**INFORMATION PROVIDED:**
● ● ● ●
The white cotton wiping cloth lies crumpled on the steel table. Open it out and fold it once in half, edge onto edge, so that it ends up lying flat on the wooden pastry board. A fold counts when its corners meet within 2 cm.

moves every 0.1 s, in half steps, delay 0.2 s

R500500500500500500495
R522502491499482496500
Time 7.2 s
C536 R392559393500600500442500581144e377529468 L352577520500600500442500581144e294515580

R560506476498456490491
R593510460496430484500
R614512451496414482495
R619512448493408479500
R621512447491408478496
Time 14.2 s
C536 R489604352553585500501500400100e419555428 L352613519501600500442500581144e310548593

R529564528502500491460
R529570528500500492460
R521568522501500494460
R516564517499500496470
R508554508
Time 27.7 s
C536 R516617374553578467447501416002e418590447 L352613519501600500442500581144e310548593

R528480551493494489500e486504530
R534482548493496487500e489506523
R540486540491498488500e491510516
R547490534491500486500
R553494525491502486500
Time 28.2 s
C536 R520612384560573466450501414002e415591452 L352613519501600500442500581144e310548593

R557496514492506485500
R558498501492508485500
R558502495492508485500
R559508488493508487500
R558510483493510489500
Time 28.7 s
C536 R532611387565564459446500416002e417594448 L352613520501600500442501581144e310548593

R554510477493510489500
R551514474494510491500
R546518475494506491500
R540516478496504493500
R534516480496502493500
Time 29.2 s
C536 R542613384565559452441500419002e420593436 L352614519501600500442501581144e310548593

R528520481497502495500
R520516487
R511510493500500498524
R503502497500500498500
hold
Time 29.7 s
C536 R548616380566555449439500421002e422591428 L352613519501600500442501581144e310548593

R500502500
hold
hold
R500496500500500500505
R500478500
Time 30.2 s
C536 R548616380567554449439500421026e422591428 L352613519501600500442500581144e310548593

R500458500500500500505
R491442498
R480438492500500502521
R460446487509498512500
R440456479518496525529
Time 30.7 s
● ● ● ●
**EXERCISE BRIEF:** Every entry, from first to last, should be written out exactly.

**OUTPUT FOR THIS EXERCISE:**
The white cotton wiping cloth lies crumpled on the steel table. Open it out and fold it once in half, edge onto edge, so that it ends up lying flat on the wooden pastry board. A fold counts when its corners meet within 2 cm.

moves every 0.1 s, in half steps, delay 0.2 s

R500500500500500500495
R522502491499482496500
Time 7.2 s
C536 R392559393500600500442500581144e377529468 L352577520500600500442500581144e294515580

R560506476498456490491
R593510460496430484500
R614512451496414482495
R619512448493408479500
R621512447491408478496
Time 14.2 s
C536 R489604352553585500501500400100e419555428 L352613519501600500442500581144e310548593

R529564528502500491460
R529570528500500492460
R521568522501500494460
R516564517499500496470
R508554508
Time 27.7 s
C536 R516617374553578467447501416002e418590447 L352613519501600500442500581144e310548593

R528480551493494489500e486504530
R534482548493496487500e489506523
R540486540491498488500e491510516
R547490534491500486500
R553494525491502486500
Time 28.2 s
C536 R520612384560573466450501414002e415591452 L352613519501600500442500581144e310548593

R557496514492506485500
R558498501492508485500
R558502495492508485500
R559508488493508487500
R558510483493510489500
Time 28.7 s
C536 R532611387565564459446500416002e417594448 L352613520501600500442501581144e310548593

R554510477493510489500
R551514474494510491500
R546518475494506491500
R540516478496504493500
R534516480496502493500
Time 29.2 s
C536 R542613384565559452441500419002e420593436 L352614519501600500442501581144e310548593

R528520481497502495500
R520516487
R511510493500500498524
R503502497500500498500
hold
Time 29.7 s
C536 R548616380566555449439500421002e422591428 L352613519501600500442501581144e310548593

R500502500
hold
hold
R500496500500500500505
R500478500
Time 30.2 s
C536 R548616380567554449439500421026e422591428 L352613519501600500442500581144e310548593

R500458500500500500505
R491442498
R480438492500500502521
R460446487509498512500
R440456479518496525529
Time 30.7 s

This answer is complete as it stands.